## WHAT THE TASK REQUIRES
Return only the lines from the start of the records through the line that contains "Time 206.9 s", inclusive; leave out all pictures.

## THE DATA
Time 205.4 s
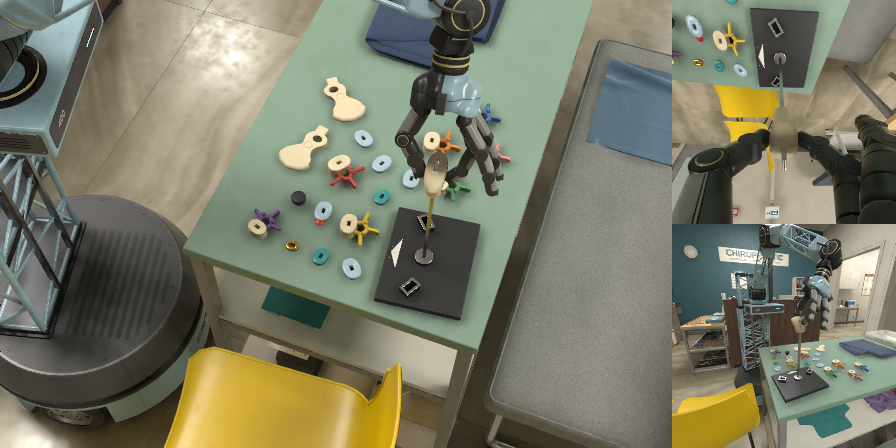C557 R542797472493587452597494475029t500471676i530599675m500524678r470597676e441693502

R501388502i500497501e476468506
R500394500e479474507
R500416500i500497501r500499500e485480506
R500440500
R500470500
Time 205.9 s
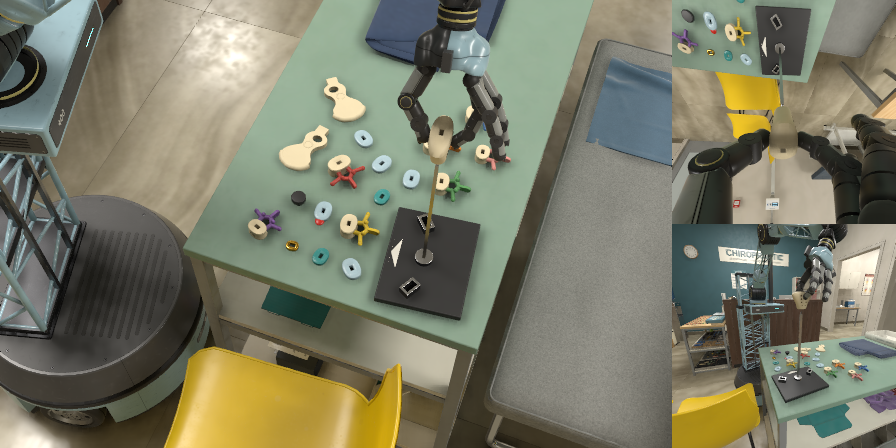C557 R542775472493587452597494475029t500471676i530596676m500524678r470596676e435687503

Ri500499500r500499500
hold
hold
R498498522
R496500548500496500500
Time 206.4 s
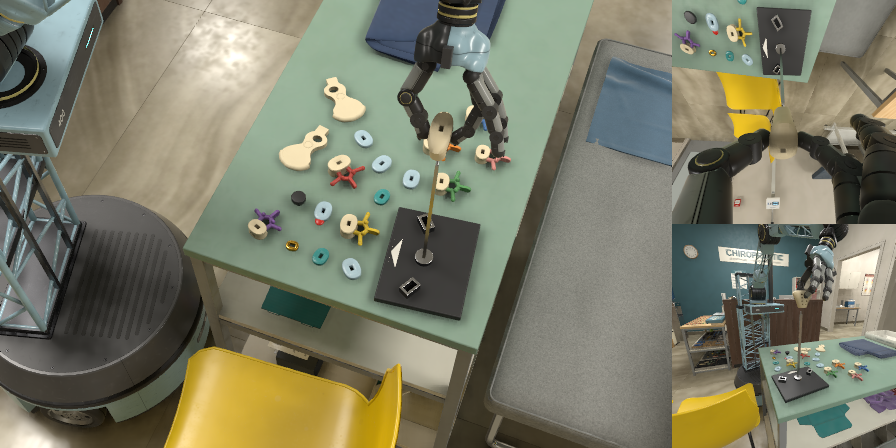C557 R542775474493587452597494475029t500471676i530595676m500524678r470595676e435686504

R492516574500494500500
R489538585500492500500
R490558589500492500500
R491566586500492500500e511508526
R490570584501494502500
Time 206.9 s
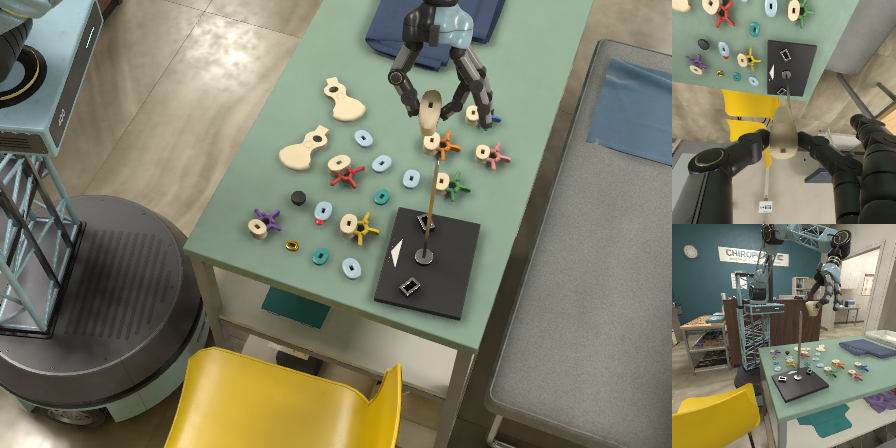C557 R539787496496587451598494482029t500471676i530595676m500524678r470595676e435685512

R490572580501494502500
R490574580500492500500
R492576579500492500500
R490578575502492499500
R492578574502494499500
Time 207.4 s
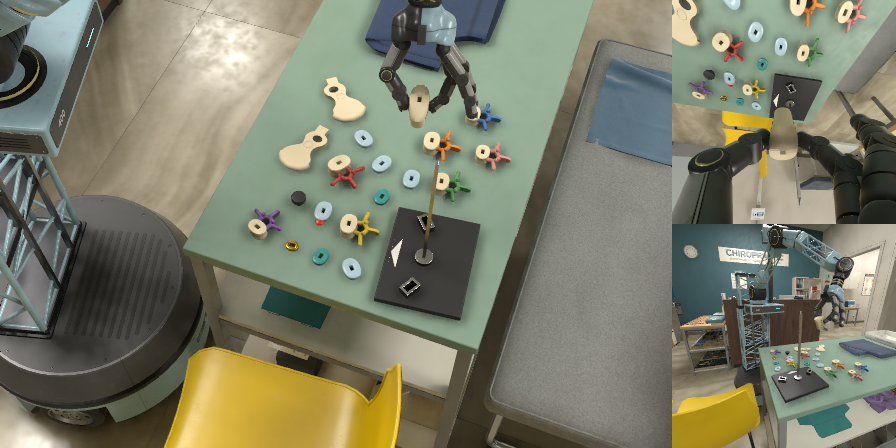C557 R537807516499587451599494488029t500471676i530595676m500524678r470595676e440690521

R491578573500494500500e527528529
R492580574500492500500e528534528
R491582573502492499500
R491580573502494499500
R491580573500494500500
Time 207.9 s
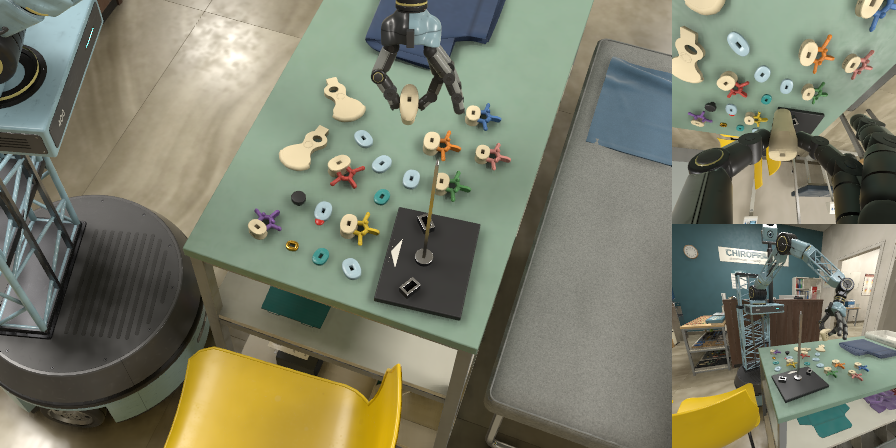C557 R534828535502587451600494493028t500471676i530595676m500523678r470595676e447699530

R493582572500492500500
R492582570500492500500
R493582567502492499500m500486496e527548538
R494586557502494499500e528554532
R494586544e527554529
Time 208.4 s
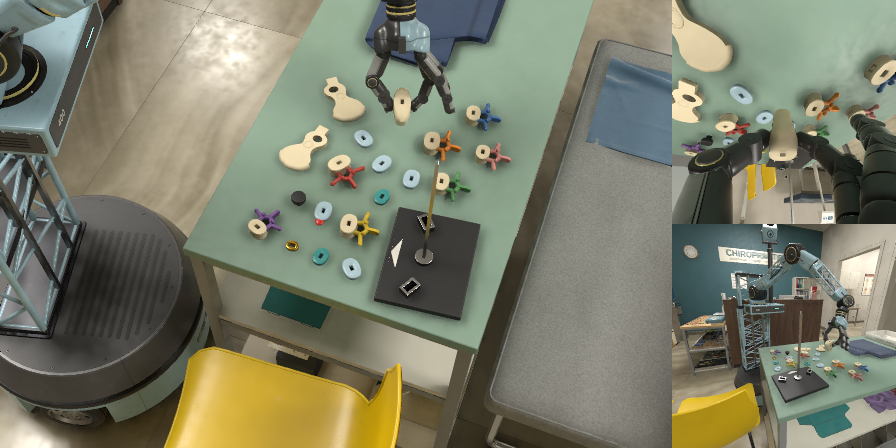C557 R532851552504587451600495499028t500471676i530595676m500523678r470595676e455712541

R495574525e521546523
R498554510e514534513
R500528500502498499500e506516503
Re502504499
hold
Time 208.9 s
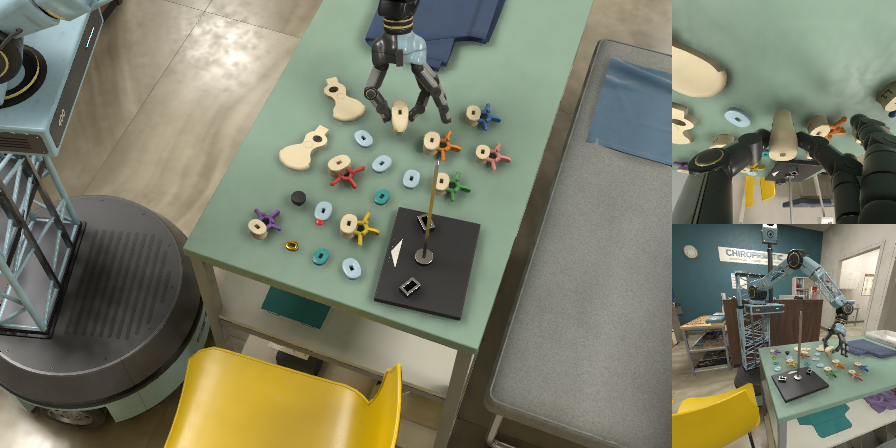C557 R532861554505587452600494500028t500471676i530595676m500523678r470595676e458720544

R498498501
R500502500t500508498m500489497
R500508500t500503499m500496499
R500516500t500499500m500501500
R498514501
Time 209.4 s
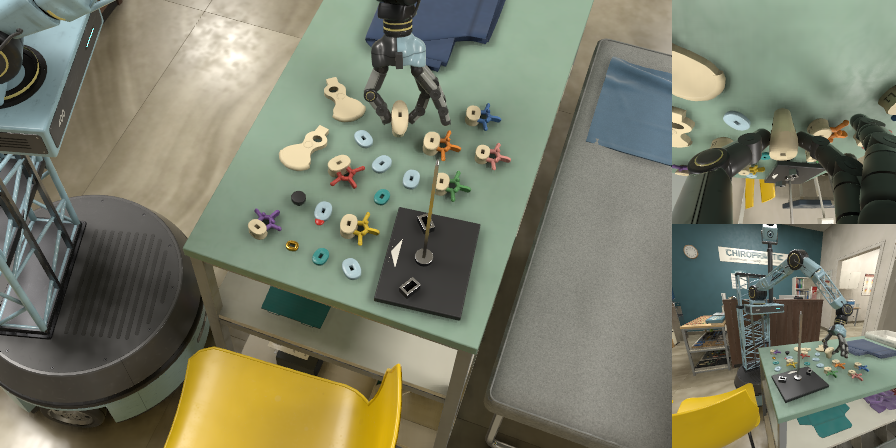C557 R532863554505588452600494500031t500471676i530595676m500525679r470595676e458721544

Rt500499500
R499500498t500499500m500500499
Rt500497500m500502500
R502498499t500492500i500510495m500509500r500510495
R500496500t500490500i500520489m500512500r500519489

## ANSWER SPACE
Time 205.4 s
C557 R542797472493587452597494475029t500471676i530599675m500524678r470597676e441693502

R501388502i500497501e476468506
R500394500e479474507
R500416500i500497501r500499500e485480506
R500440500
R500470500
Time 205.9 s
C557 R542775472493587452597494475029t500471676i530596676m500524678r470596676e435687503

Ri500499500r500499500
hold
hold
R498498522
R496500548500496500500
Time 206.4 s
C557 R542775474493587452597494475029t500471676i530595676m500524678r470595676e435686504

R492516574500494500500
R489538585500492500500
R490558589500492500500
R491566586500492500500e511508526
R490570584501494502500
Time 206.9 s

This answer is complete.